Herrod: E você sabe o que quero dizer? É bem possível que queira dizer justamente isto.

Sócrates: Não acredito nisto. Penso que você sabe muito de lógica e muita ciência para cometer um equívoco tão tolo.

Herrod: Que lógica? Que ciência?

Sócrates: Muita lógica porque você sabe que uma auto-contradição não pode ser certa, e sua idéia do relativismo absoluto é justamente isto: uma auto-contradição. E muita ciência porque você sabe que há coisas que não são relativas, ainda que possam ser relativas entre si: coisas como pássaros e pedras, átimos e gravidade, a massa e o número.

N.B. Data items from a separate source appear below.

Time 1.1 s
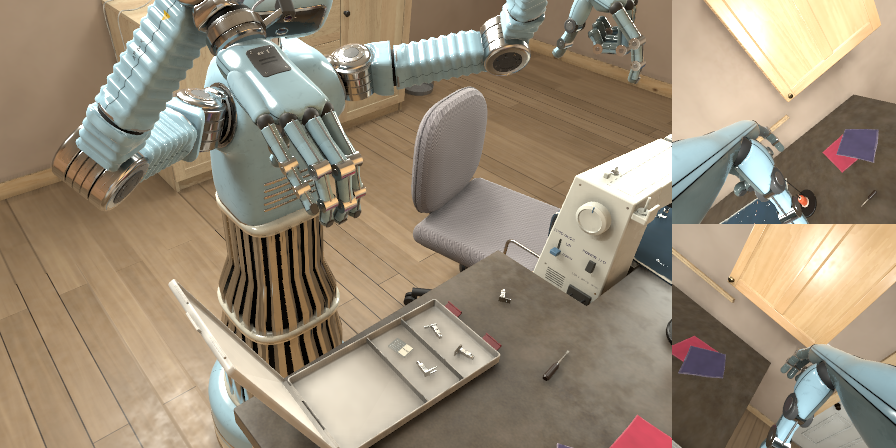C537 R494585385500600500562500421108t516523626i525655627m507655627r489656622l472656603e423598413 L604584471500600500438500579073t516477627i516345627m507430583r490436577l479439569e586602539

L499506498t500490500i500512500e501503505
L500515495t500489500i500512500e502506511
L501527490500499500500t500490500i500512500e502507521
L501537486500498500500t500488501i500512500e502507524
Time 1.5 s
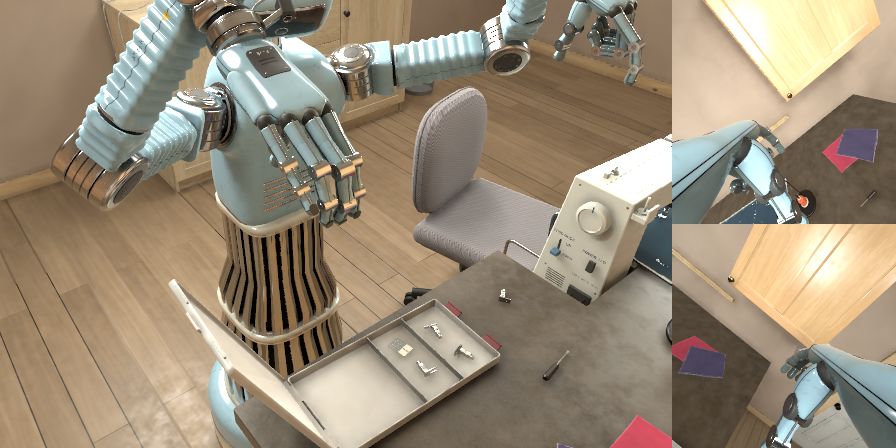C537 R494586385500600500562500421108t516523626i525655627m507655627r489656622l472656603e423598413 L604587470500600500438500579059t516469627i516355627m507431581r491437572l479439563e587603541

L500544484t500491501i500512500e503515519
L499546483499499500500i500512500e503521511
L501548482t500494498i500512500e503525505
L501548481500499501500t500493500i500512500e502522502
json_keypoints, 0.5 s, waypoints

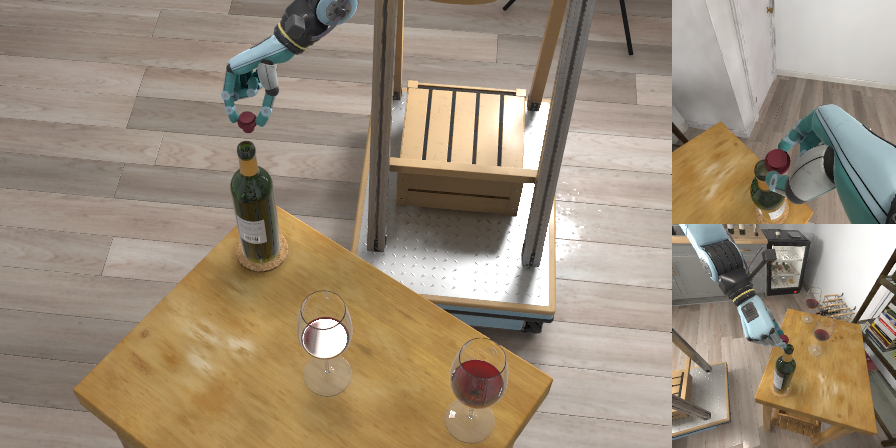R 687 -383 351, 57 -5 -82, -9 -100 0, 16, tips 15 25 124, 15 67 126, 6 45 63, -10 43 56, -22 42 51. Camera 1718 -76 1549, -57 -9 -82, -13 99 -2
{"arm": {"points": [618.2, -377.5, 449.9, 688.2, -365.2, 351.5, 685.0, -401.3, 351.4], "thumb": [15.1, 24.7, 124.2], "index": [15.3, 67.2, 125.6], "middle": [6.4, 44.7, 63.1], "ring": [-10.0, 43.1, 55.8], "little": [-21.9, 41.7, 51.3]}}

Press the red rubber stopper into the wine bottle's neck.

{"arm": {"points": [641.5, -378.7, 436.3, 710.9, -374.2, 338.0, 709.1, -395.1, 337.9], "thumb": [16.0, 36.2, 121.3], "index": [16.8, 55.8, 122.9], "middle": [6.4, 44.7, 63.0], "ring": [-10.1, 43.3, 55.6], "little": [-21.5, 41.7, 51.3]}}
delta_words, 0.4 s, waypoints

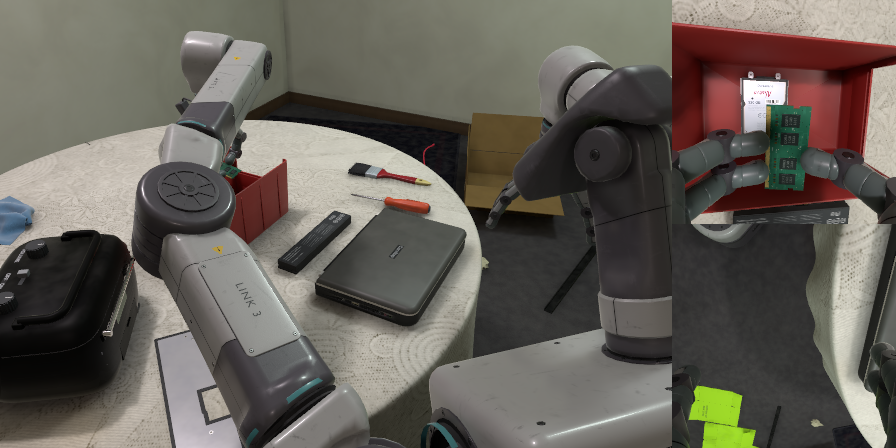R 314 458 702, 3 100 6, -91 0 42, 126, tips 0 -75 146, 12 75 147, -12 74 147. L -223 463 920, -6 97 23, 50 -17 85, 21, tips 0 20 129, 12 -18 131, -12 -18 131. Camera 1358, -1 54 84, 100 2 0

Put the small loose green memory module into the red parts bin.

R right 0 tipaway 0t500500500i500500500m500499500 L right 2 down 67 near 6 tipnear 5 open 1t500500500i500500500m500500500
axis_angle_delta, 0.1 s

Herrod: Mas isso são fatos concretos. Datar o início de uma pessoa humana não é um fato concreto, mas uma questão de opinião.

Sócrates: Datar certamente não é um fato concreto, porque depende de nós. Mas aquilo a que se põe data é algo muito diferente não é? Dizer cinqüenta anos de idade desde o momento do nascimento ou cinqüenta anos e nove meses de idade desde o momento da concepção é um artifício. Mas o fato concreto é que você nasceu há cinqüenta anos e foi concebido a cinqüenta anos e nove meses. Existe algo real para que nossas medidas meçam.

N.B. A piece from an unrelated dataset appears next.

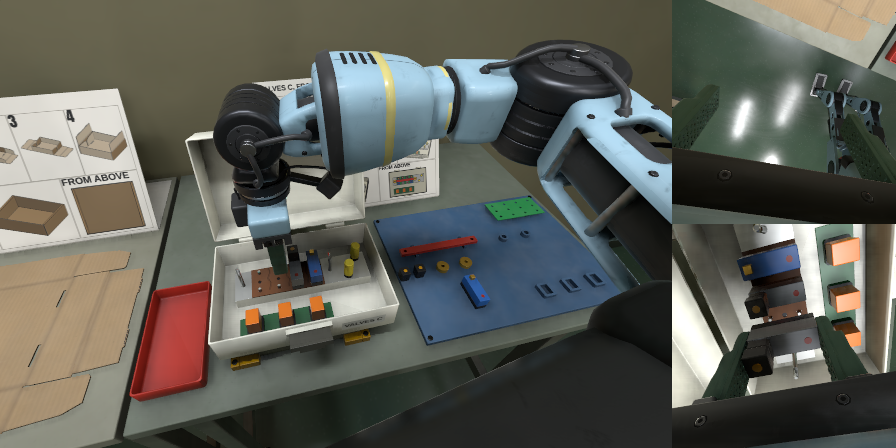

Herrod: É Claro. Mas a qualidade de humano não é um desses fatos concretos que podem ser medidos.

Sócrates: Parece que não, pelo menos para você. Exploremos este “parece” com o objetivo de ver se prova ser um “é”, tal como você afirma. Você continua comigo no discipulado do argumento?

Herrod: Suponho que sim.

Sócrates: Não soa como um discípulo entusiasmado.

Herrod: Estou cansado. Preciso de outra xícara de café.

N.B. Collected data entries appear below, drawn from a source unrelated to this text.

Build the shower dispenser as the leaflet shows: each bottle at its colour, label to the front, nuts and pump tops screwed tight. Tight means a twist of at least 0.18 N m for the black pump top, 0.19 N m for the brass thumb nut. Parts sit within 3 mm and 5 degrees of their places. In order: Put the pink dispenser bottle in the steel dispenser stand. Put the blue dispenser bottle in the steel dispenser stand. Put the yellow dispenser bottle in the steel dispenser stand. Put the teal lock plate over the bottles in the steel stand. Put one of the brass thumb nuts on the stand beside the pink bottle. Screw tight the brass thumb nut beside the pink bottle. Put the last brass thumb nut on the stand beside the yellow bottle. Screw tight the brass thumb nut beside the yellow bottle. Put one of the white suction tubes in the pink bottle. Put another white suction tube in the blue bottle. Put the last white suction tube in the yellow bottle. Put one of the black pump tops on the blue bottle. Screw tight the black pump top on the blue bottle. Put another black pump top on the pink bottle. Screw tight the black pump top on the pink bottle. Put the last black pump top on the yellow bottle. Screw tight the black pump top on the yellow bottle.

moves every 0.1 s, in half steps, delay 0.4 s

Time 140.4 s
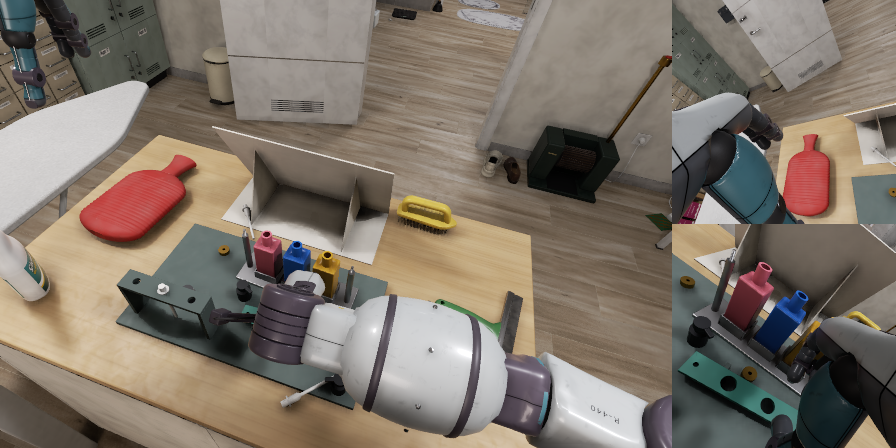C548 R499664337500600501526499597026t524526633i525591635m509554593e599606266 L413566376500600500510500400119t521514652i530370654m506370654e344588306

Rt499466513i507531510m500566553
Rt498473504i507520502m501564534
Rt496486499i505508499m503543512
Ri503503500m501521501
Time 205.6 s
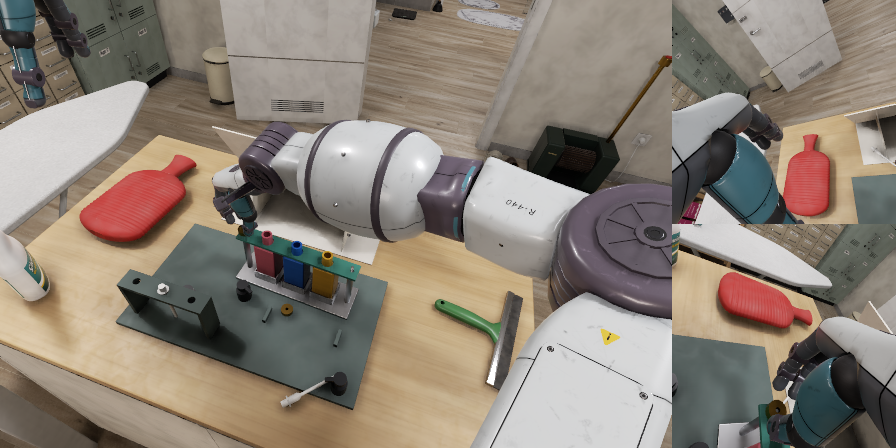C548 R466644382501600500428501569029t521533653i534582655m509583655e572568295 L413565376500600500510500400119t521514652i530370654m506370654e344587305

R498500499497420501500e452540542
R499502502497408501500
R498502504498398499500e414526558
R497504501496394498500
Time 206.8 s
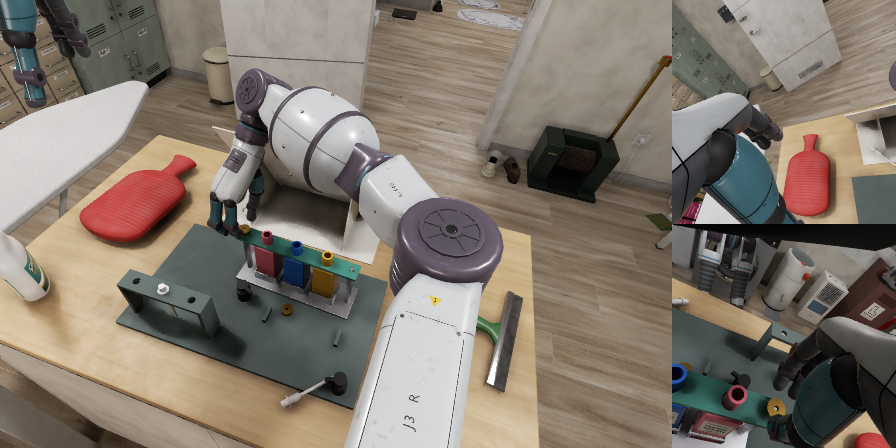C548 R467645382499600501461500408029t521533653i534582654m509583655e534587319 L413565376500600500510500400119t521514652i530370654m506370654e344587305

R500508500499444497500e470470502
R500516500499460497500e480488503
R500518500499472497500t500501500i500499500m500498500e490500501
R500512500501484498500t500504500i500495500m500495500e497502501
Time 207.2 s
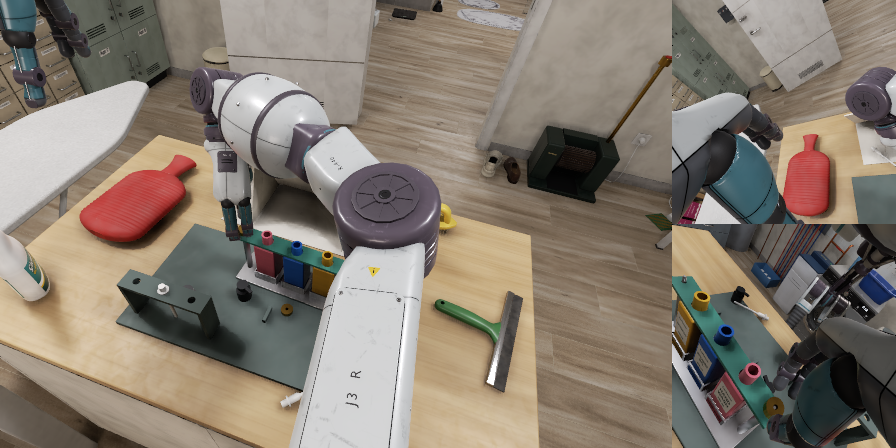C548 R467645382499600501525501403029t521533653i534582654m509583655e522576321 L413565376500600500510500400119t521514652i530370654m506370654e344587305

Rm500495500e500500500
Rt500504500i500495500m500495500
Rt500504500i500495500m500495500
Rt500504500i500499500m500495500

Sócrates: Fico maravilhado ao ver como vocês confiam no café para cruzar águas turbulentas!

Herrod: Aceita uma xícara?

Sócrates: Não, prefiro submergir nas águas!

Herrod: Isso eu já percebi.

Sócrates: Vamos prosseguir com nossa investigação. Quais são os fatos concretos temos que nos ajudam a decidir o que é o feto?

Herrod: Creio que ambos conhecemos os fatos. Simplesmente os interpretamos de maneiras diferentes. Essa é uma questão de opiniões que não pode ser resolvida pelos fatos em si.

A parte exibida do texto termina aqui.